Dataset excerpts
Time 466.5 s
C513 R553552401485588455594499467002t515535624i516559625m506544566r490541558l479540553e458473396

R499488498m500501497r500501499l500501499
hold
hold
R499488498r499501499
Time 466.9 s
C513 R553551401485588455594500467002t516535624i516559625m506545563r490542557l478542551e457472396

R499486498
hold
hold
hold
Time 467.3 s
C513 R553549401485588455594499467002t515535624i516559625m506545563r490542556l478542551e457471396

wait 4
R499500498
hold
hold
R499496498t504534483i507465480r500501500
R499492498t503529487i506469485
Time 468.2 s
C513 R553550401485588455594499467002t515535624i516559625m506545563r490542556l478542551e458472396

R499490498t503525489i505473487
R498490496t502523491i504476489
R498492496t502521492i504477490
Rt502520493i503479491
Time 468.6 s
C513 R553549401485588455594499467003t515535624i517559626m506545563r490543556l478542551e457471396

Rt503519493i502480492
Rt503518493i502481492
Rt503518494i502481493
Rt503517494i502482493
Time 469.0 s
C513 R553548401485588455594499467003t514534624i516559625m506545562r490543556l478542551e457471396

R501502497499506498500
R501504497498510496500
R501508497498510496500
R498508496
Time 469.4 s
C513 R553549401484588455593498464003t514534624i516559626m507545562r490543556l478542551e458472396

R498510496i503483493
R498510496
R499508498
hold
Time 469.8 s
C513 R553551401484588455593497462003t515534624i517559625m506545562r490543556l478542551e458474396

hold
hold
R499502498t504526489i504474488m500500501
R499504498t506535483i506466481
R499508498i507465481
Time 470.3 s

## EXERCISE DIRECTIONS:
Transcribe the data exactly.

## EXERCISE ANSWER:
Time 466.5 s
C513 R553552401485588455594499467002t515535624i516559625m506544566r490541558l479540553e458473396

R499488498m500501497r500501499l500501499
hold
hold
R499488498r499501499
Time 466.9 s
C513 R553551401485588455594500467002t516535624i516559625m506545563r490542557l478542551e457472396

R499486498
hold
hold
hold
Time 467.3 s
C513 R553549401485588455594499467002t515535624i516559625m506545563r490542556l478542551e457471396

wait 4
R499500498
hold
hold
R499496498t504534483i507465480r500501500
R499492498t503529487i506469485
Time 468.2 s
C513 R553550401485588455594499467002t515535624i516559625m506545563r490542556l478542551e458472396

R499490498t503525489i505473487
R498490496t502523491i504476489
R498492496t502521492i504477490
Rt502520493i503479491
Time 468.6 s
C513 R553549401485588455594499467003t515535624i517559626m506545563r490543556l478542551e457471396

Rt503519493i502480492
Rt503518493i502481492
Rt503518494i502481493
Rt503517494i502482493
Time 469.0 s
C513 R553548401485588455594499467003t514534624i516559625m506545562r490543556l478542551e457471396

R501502497499506498500
R501504497498510496500
R501508497498510496500
R498508496
Time 469.4 s
C513 R553549401484588455593498464003t514534624i516559626m507545562r490543556l478542551e458472396

R498510496i503483493
R498510496
R499508498
hold
Time 469.8 s
C513 R553551401484588455593497462003t515534624i517559625m506545562r490543556l478542551e458474396

hold
hold
R499502498t504526489i504474488m500500501
R499504498t506535483i506466481
R499508498i507465481
Time 470.3 s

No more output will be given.